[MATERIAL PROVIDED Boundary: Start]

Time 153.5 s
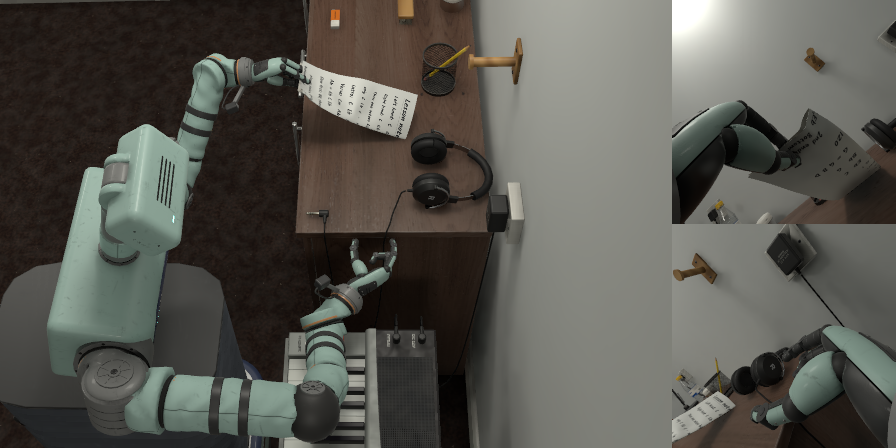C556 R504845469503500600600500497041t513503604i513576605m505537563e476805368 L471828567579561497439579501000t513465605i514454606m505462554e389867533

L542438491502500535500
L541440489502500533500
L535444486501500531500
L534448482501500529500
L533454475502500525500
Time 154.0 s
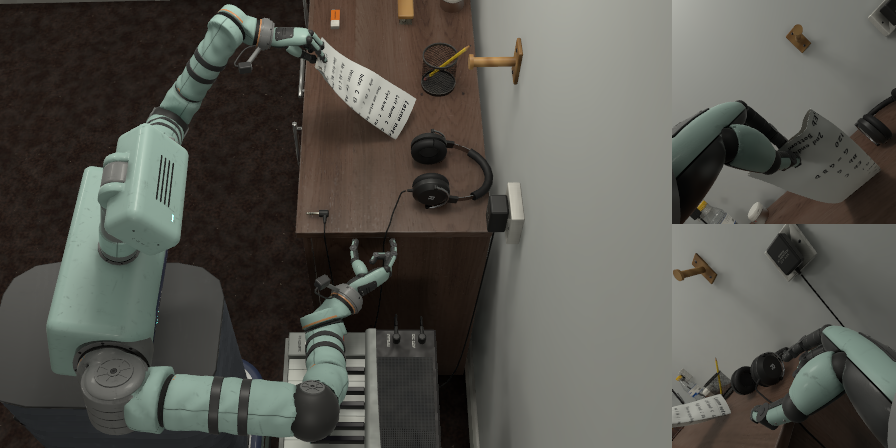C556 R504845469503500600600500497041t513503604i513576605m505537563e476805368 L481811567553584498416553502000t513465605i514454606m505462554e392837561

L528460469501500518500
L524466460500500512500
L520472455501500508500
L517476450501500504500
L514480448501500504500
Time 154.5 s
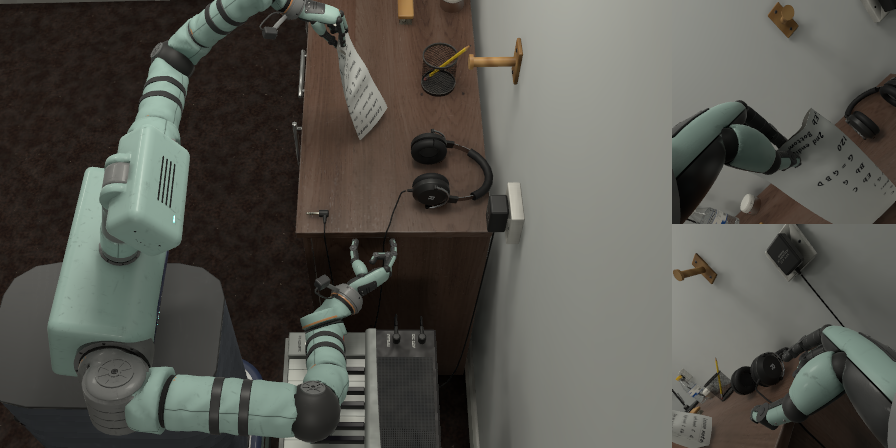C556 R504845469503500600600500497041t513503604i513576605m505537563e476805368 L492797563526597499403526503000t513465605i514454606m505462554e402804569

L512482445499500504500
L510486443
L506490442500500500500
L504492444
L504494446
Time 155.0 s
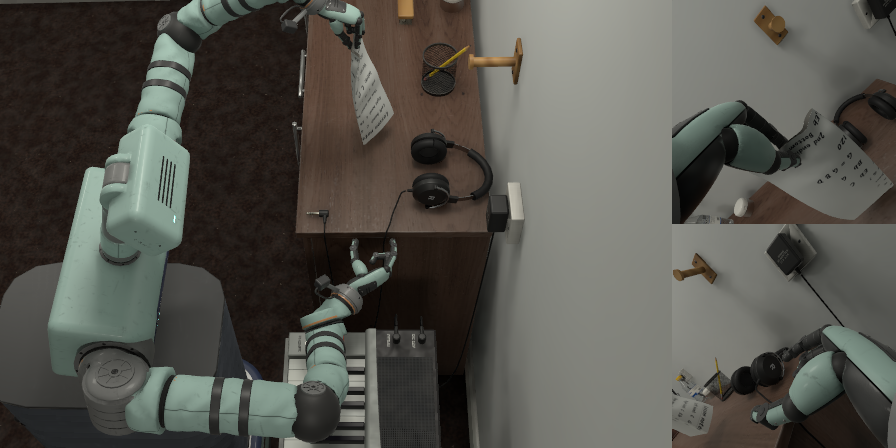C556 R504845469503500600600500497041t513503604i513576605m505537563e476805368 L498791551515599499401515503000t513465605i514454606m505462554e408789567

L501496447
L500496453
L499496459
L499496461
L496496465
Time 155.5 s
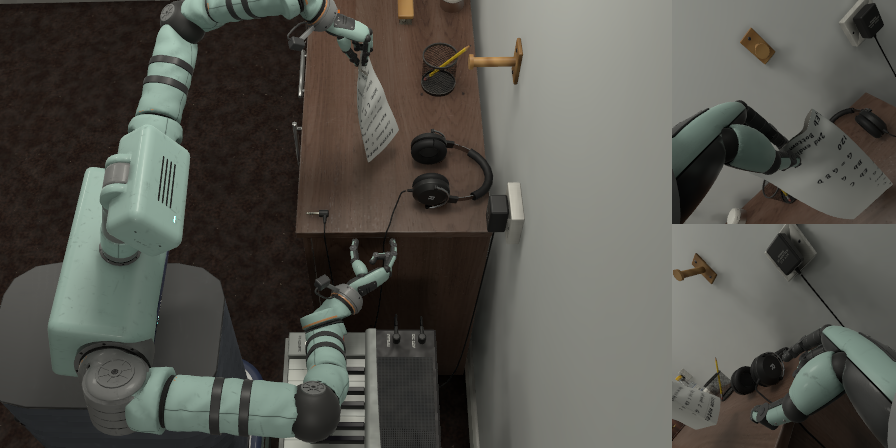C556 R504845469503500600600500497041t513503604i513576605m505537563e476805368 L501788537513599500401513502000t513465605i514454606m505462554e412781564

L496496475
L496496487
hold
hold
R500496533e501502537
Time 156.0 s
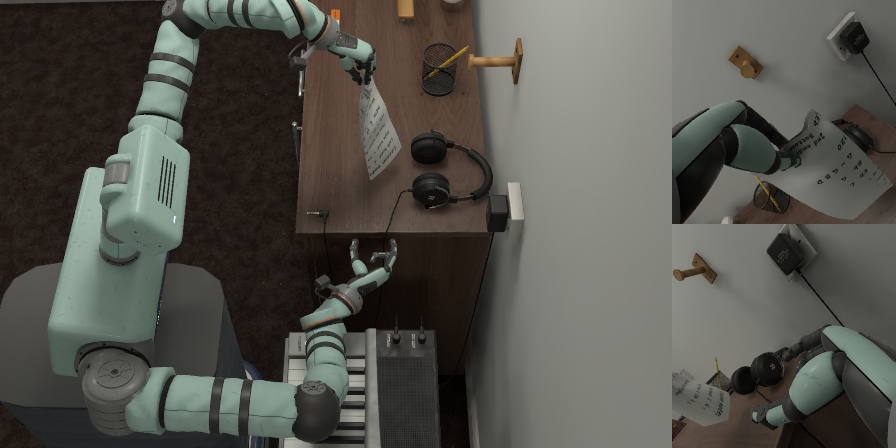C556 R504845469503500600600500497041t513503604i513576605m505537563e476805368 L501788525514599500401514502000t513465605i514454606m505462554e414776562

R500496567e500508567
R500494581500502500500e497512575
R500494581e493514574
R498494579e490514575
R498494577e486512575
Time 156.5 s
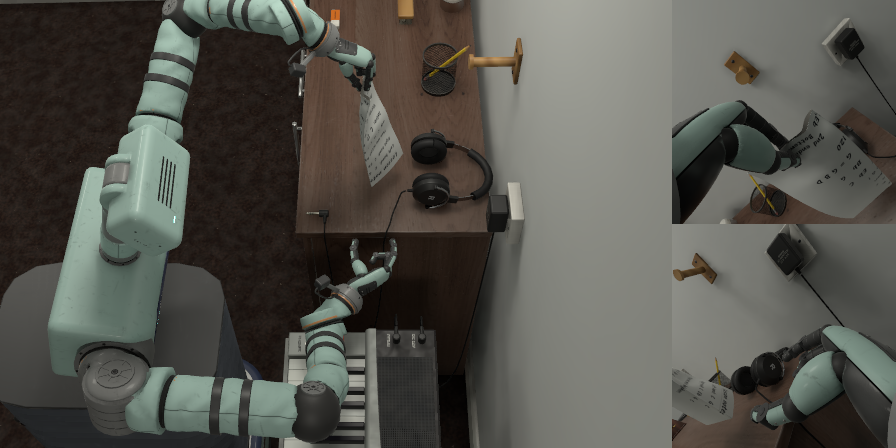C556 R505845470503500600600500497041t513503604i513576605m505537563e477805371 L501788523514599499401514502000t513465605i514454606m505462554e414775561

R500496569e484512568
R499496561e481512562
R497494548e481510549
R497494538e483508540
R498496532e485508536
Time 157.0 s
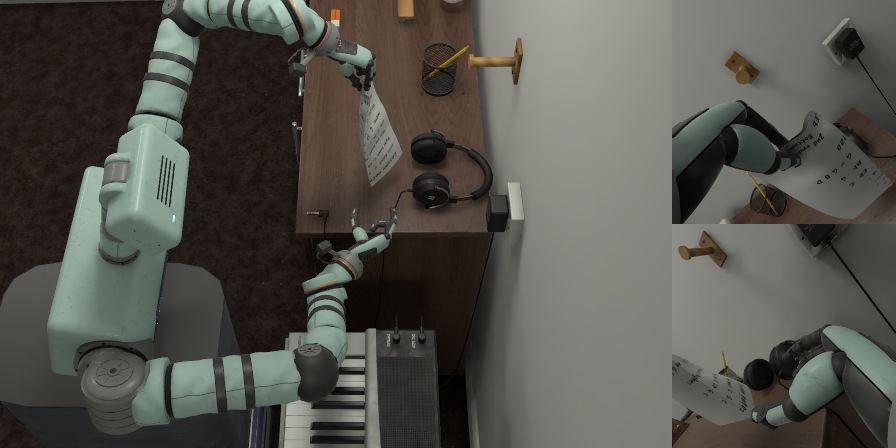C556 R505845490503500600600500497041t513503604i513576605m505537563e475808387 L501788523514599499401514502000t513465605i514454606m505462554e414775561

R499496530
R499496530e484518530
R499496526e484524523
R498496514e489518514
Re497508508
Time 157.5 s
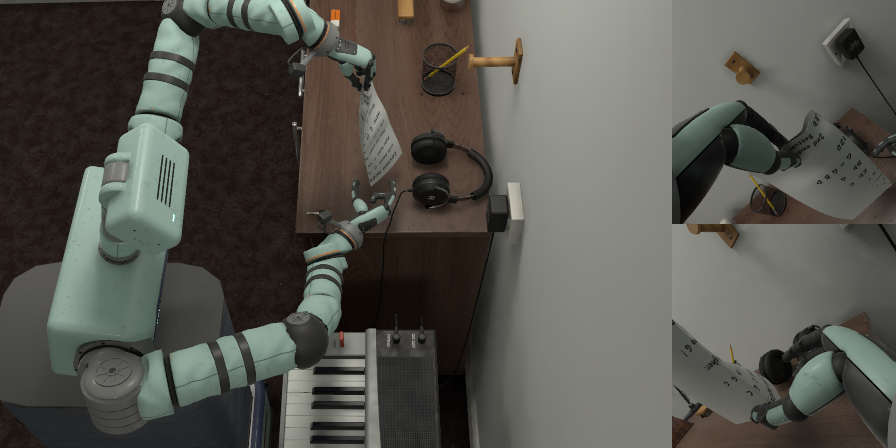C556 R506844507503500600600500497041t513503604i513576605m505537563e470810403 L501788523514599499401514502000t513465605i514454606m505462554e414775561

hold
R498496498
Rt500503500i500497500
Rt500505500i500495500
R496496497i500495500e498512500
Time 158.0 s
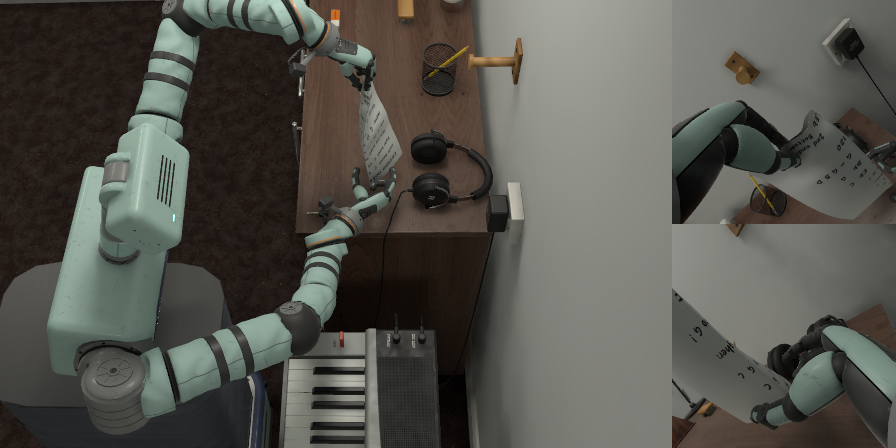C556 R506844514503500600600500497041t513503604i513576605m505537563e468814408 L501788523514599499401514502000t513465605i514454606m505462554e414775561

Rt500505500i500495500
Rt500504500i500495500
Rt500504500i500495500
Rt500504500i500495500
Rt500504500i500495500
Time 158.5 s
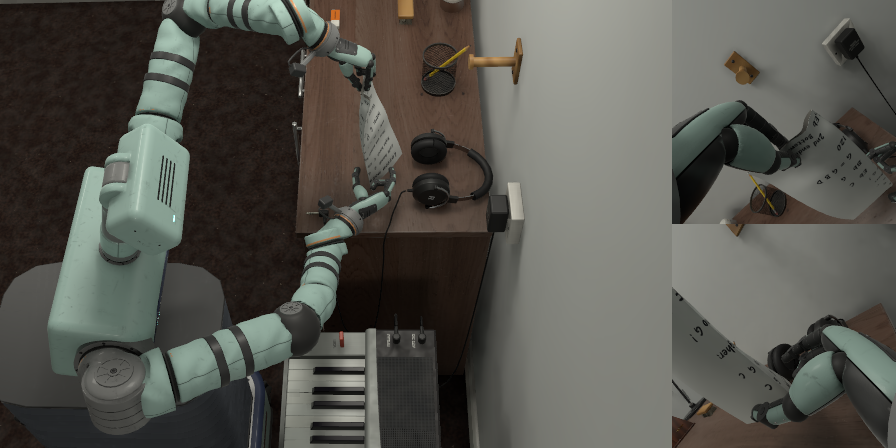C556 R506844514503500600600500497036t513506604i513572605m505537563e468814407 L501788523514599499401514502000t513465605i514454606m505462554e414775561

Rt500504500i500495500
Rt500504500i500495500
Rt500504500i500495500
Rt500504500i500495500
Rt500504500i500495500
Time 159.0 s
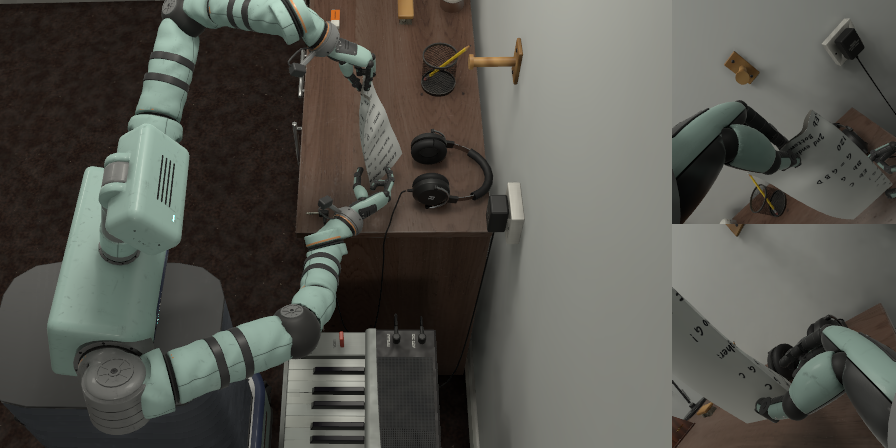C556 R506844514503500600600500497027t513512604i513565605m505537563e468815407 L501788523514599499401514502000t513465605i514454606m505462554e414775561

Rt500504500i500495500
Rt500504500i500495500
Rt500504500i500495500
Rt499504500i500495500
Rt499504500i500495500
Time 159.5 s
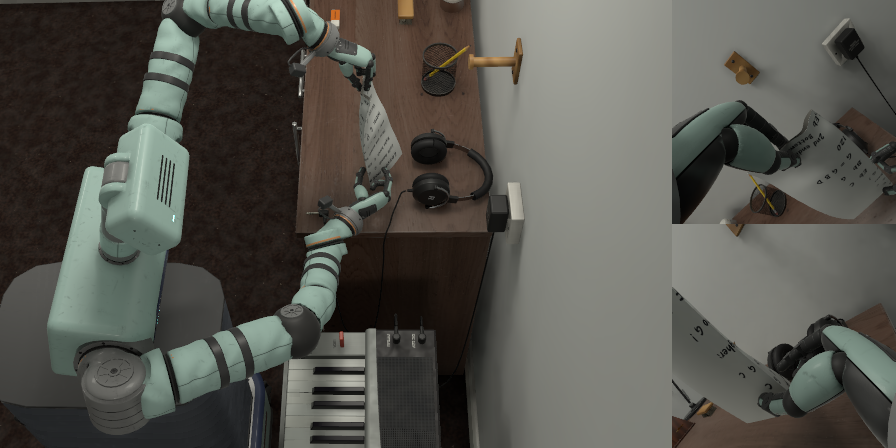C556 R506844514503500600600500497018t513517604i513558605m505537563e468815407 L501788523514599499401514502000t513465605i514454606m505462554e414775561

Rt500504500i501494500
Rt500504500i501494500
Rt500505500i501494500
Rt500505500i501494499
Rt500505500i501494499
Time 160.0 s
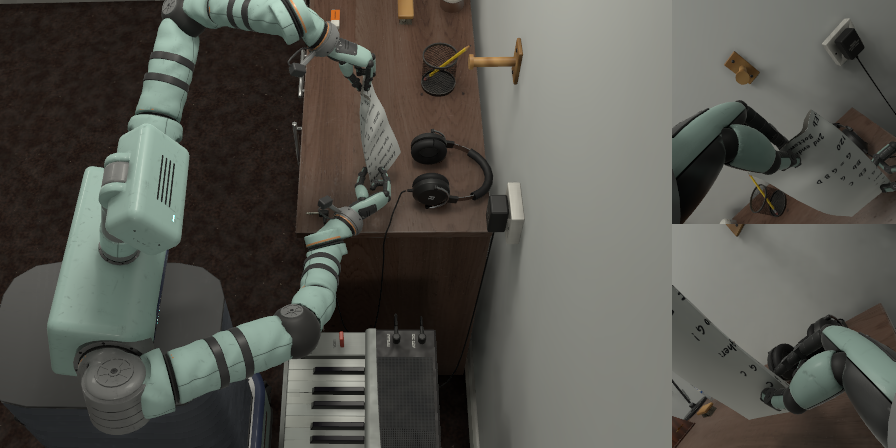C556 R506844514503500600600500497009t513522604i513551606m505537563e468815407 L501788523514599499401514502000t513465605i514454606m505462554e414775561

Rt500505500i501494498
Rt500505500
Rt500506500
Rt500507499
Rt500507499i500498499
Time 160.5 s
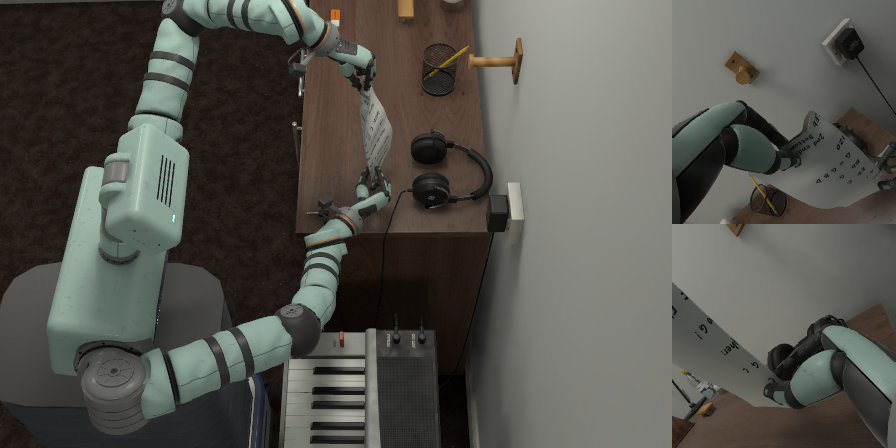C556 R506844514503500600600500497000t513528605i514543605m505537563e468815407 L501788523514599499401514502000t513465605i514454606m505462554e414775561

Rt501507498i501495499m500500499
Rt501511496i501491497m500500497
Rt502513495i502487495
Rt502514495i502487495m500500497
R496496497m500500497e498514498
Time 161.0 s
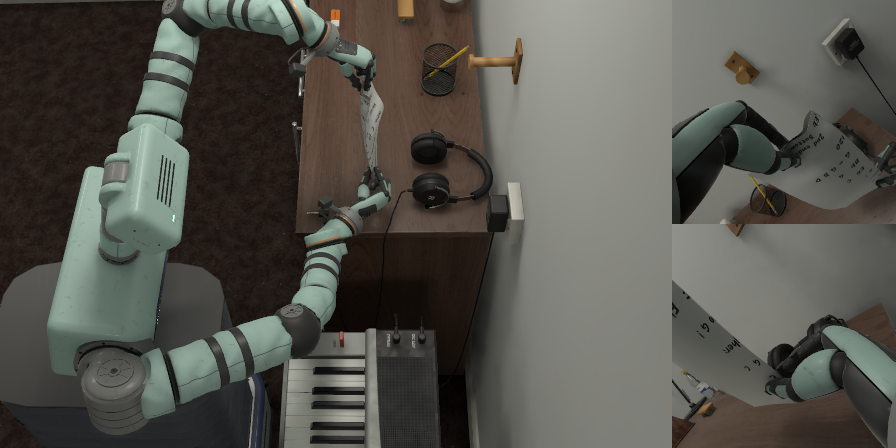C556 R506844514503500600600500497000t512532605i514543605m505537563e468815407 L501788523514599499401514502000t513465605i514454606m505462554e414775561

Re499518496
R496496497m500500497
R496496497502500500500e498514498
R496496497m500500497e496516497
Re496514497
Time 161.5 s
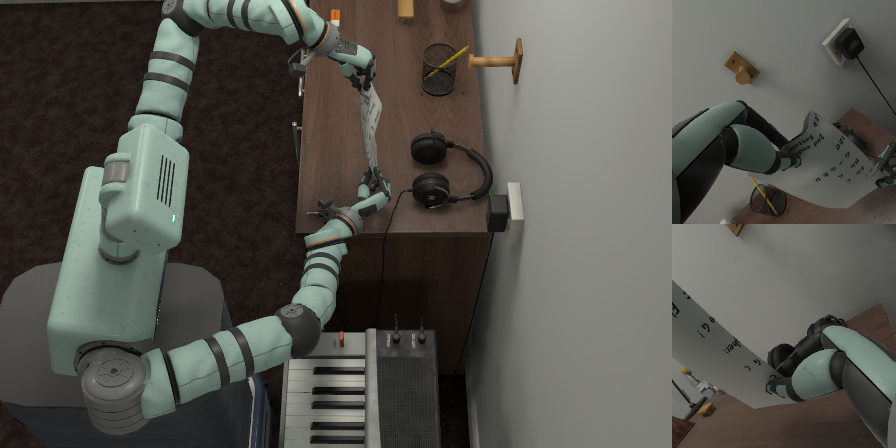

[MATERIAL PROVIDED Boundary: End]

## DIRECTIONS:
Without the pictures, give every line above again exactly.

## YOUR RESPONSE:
Time 153.5 s
C556 R504845469503500600600500497041t513503604i513576605m505537563e476805368 L471828567579561497439579501000t513465605i514454606m505462554e389867533

L542438491502500535500
L541440489502500533500
L535444486501500531500
L534448482501500529500
L533454475502500525500
Time 154.0 s
C556 R504845469503500600600500497041t513503604i513576605m505537563e476805368 L481811567553584498416553502000t513465605i514454606m505462554e392837561

L528460469501500518500
L524466460500500512500
L520472455501500508500
L517476450501500504500
L514480448501500504500
Time 154.5 s
C556 R504845469503500600600500497041t513503604i513576605m505537563e476805368 L492797563526597499403526503000t513465605i514454606m505462554e402804569

L512482445499500504500
L510486443
L506490442500500500500
L504492444
L504494446
Time 155.0 s
C556 R504845469503500600600500497041t513503604i513576605m505537563e476805368 L498791551515599499401515503000t513465605i514454606m505462554e408789567

L501496447
L500496453
L499496459
L499496461
L496496465
Time 155.5 s
C556 R504845469503500600600500497041t513503604i513576605m505537563e476805368 L501788537513599500401513502000t513465605i514454606m505462554e412781564

L496496475
L496496487
hold
hold
R500496533e501502537
Time 156.0 s
C556 R504845469503500600600500497041t513503604i513576605m505537563e476805368 L501788525514599500401514502000t513465605i514454606m505462554e414776562

R500496567e500508567
R500494581500502500500e497512575
R500494581e493514574
R498494579e490514575
R498494577e486512575
Time 156.5 s
C556 R505845470503500600600500497041t513503604i513576605m505537563e477805371 L501788523514599499401514502000t513465605i514454606m505462554e414775561

R500496569e484512568
R499496561e481512562
R497494548e481510549
R497494538e483508540
R498496532e485508536
Time 157.0 s
C556 R505845490503500600600500497041t513503604i513576605m505537563e475808387 L501788523514599499401514502000t513465605i514454606m505462554e414775561

R499496530
R499496530e484518530
R499496526e484524523
R498496514e489518514
Re497508508
Time 157.5 s
C556 R506844507503500600600500497041t513503604i513576605m505537563e470810403 L501788523514599499401514502000t513465605i514454606m505462554e414775561

hold
R498496498
Rt500503500i500497500
Rt500505500i500495500
R496496497i500495500e498512500
Time 158.0 s
C556 R506844514503500600600500497041t513503604i513576605m505537563e468814408 L501788523514599499401514502000t513465605i514454606m505462554e414775561

Rt500505500i500495500
Rt500504500i500495500
Rt500504500i500495500
Rt500504500i500495500
Rt500504500i500495500
Time 158.5 s
C556 R506844514503500600600500497036t513506604i513572605m505537563e468814407 L501788523514599499401514502000t513465605i514454606m505462554e414775561

Rt500504500i500495500
Rt500504500i500495500
Rt500504500i500495500
Rt500504500i500495500
Rt500504500i500495500
Time 159.0 s
C556 R506844514503500600600500497027t513512604i513565605m505537563e468815407 L501788523514599499401514502000t513465605i514454606m505462554e414775561

Rt500504500i500495500
Rt500504500i500495500
Rt500504500i500495500
Rt499504500i500495500
Rt499504500i500495500
Time 159.5 s
C556 R506844514503500600600500497018t513517604i513558605m505537563e468815407 L501788523514599499401514502000t513465605i514454606m505462554e414775561

Rt500504500i501494500
Rt500504500i501494500
Rt500505500i501494500
Rt500505500i501494499
Rt500505500i501494499
Time 160.0 s
C556 R506844514503500600600500497009t513522604i513551606m505537563e468815407 L501788523514599499401514502000t513465605i514454606m505462554e414775561

Rt500505500i501494498
Rt500505500
Rt500506500
Rt500507499
Rt500507499i500498499
Time 160.5 s
C556 R506844514503500600600500497000t513528605i514543605m505537563e468815407 L501788523514599499401514502000t513465605i514454606m505462554e414775561

Rt501507498i501495499m500500499
Rt501511496i501491497m500500497
Rt502513495i502487495
Rt502514495i502487495m500500497
R496496497m500500497e498514498
Time 161.0 s
C556 R506844514503500600600500497000t512532605i514543605m505537563e468815407 L501788523514599499401514502000t513465605i514454606m505462554e414775561

Re499518496
R496496497m500500497
R496496497502500500500e498514498
R496496497m500500497e496516497
Re496514497
Time 161.5 s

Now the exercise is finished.